Re: fastest way to compare numerical strings?
by Sagacity (Monk) on Jul 04, 2008 at 16:58 UTC

    Drawing from my experience when developing a Do Not Call List discriminator, I too had thousands of comparisons to make of sets of numbers, each list had thousands of ten digit numbers. In the beginning we were looking for a match, then took the steps of what to do with it. It was slow! And then...

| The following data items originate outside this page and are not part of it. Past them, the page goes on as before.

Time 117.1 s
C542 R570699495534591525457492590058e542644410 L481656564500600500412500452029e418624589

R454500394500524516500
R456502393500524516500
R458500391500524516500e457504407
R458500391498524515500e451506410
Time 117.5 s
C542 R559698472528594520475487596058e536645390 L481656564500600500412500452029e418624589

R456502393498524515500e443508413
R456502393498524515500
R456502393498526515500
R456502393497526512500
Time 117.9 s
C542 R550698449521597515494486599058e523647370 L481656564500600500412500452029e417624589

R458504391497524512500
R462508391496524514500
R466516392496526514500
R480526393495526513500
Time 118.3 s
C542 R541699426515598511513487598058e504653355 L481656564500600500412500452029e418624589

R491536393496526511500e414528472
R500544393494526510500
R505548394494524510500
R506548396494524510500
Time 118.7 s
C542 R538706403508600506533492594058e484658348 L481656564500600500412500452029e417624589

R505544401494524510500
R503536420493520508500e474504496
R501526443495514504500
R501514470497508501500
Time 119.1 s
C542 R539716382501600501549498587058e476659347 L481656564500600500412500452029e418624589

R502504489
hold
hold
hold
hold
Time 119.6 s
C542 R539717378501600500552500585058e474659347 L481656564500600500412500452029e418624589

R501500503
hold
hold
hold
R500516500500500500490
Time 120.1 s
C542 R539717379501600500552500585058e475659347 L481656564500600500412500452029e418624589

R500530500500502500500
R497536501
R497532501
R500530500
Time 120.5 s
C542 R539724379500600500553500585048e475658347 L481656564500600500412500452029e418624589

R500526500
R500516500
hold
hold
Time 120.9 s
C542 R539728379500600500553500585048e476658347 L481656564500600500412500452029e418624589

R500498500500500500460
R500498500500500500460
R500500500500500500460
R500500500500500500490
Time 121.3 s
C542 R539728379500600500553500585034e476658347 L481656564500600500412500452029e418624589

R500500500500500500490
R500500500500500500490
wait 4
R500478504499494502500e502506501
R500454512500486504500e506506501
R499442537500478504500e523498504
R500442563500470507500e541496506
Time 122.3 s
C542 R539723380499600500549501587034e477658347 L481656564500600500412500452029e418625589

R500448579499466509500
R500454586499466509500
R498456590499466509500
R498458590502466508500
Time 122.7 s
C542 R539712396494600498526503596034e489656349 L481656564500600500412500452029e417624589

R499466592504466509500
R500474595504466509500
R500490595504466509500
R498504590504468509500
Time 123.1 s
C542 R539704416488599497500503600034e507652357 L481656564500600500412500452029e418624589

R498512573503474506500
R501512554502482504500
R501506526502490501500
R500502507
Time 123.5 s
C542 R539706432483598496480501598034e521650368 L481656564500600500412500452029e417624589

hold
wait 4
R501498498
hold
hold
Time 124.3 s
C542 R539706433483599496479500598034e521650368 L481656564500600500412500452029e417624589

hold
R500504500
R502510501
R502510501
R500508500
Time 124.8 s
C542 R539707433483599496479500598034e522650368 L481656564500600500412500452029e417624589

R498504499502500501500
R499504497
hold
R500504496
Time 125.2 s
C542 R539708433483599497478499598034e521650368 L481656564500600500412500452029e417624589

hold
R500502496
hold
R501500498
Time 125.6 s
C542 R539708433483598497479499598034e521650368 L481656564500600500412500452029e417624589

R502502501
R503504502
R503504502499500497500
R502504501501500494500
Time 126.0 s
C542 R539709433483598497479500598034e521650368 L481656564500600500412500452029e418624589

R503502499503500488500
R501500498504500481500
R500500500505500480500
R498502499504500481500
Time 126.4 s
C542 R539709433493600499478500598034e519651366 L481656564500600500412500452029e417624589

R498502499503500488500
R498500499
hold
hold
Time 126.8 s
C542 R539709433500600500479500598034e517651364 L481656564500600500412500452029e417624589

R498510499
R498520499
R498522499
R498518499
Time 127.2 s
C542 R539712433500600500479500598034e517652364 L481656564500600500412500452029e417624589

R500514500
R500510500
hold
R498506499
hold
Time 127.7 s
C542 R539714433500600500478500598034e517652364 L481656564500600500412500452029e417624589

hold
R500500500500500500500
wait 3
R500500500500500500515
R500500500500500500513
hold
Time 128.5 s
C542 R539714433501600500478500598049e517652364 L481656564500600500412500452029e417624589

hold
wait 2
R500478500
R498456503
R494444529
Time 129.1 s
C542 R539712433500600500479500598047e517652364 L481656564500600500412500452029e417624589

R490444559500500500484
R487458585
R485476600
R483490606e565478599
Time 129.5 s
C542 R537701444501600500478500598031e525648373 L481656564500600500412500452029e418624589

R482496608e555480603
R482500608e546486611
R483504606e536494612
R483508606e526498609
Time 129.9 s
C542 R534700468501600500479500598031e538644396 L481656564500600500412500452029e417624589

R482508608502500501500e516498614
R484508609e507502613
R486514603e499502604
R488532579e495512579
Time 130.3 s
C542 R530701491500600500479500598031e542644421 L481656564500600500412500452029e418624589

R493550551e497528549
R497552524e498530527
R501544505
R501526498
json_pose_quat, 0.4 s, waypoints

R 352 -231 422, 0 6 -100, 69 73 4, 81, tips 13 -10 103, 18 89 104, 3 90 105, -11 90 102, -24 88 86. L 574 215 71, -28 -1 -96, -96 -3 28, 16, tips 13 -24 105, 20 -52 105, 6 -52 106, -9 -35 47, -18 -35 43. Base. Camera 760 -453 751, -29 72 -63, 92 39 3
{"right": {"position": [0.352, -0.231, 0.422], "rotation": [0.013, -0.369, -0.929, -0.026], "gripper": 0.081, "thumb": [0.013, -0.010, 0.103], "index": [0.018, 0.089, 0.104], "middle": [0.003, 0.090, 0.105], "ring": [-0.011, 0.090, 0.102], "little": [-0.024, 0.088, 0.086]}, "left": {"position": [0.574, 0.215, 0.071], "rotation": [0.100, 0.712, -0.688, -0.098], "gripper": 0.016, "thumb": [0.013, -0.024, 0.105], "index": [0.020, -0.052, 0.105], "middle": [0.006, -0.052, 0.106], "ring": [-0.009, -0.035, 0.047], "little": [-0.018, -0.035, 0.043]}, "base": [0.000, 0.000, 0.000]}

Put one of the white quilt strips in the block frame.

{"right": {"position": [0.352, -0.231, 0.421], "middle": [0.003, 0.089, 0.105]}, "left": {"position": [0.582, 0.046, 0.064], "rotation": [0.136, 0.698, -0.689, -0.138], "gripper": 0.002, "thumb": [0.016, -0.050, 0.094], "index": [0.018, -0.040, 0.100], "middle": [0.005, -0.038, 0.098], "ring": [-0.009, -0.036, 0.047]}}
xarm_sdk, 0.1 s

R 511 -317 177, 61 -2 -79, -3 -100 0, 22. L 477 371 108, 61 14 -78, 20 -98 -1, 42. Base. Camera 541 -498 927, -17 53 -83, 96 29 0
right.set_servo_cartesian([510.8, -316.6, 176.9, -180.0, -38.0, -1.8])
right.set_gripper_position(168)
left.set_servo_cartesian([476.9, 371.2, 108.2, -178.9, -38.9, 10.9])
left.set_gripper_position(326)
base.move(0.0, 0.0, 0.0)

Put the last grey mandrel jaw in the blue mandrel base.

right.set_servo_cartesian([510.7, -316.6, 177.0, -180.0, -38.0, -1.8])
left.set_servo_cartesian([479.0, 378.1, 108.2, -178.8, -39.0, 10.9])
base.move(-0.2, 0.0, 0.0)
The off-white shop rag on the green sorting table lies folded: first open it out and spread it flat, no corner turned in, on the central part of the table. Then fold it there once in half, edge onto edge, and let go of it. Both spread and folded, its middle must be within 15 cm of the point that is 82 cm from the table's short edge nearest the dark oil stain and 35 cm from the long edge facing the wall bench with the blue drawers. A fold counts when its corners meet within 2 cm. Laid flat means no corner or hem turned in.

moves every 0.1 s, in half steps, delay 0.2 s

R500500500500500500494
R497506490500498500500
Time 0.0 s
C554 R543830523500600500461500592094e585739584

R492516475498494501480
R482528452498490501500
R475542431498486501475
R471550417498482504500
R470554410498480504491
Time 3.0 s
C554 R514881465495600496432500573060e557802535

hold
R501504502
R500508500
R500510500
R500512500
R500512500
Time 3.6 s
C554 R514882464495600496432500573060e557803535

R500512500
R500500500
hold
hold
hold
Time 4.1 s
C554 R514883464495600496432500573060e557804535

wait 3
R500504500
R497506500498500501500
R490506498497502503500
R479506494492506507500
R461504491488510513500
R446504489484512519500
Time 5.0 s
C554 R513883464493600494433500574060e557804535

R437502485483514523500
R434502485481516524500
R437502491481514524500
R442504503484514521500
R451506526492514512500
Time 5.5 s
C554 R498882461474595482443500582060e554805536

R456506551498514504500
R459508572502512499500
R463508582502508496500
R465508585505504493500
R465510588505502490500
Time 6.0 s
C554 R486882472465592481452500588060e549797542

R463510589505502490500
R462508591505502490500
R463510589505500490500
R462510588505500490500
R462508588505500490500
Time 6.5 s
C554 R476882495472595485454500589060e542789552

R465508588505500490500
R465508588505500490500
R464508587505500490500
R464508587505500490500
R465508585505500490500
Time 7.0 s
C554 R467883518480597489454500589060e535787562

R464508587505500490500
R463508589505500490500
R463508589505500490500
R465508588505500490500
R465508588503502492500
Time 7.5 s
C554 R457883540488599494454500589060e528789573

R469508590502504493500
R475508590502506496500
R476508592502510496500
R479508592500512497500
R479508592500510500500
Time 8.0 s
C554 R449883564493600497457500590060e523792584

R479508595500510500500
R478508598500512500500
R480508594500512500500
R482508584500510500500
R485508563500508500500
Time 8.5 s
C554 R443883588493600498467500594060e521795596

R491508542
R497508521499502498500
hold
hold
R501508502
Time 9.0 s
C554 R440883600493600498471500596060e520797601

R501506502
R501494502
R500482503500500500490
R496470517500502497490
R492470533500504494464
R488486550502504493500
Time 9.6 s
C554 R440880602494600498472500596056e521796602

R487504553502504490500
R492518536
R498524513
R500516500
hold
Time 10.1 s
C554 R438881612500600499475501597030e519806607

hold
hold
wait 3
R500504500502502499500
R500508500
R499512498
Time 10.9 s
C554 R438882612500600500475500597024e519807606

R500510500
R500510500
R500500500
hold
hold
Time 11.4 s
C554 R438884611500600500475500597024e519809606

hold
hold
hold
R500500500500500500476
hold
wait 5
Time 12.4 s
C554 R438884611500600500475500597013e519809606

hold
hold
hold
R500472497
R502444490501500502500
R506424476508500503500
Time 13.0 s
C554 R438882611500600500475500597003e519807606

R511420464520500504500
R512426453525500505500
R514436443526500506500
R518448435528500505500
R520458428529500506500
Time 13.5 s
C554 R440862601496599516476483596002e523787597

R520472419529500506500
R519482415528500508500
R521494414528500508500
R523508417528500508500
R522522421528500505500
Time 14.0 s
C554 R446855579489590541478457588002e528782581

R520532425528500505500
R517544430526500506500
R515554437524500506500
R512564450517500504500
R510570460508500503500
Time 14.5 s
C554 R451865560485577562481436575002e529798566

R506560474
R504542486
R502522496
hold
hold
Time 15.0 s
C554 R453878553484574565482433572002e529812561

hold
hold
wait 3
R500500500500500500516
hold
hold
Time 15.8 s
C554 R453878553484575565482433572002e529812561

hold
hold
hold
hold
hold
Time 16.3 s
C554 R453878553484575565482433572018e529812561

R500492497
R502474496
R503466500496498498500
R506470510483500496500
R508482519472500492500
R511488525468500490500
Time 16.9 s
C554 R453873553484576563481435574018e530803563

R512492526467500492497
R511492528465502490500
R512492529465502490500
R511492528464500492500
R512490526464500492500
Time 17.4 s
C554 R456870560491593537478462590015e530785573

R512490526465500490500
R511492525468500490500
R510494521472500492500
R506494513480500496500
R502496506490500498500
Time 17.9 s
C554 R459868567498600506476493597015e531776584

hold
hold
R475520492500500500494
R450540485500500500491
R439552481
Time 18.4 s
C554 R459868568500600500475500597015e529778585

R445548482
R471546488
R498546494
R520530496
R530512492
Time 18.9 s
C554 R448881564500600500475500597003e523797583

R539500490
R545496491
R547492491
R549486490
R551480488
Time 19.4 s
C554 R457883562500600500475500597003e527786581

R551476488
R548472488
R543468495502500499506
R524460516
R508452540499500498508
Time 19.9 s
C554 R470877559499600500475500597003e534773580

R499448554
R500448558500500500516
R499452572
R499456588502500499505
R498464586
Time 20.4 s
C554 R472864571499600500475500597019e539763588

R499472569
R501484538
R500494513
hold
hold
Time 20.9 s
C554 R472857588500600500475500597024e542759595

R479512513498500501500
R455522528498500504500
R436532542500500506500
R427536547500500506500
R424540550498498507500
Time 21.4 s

    What I found that impacted the speed the most was adding the thought of elimination as the primary criteria in my comparisons. As you went through a process of comparisons, each step had a valid reason to either continue comparing, or most importantly to speed, stop comparing and either log the results, or dump it and grab the NEXT line/entry/whatever.

    So, the loop system will perform the best when you have inserted the reasons for LAST and NEXT.

    I acknowledge that your comparisons differ from what I was dealing with, but I am also sure that the results will improve if you can implement this thought process inot your code.

Re: fastest way to compare numerical strings?
by salva (Abbot) on Jul 07, 2008 at 09:15 UTC
    I have just upload Algorithm::ClusterPoints to CPAN.

    On my 3GHz PIV machine, it is able to find the clusters from a set of 300_000 points in around 25 seconds.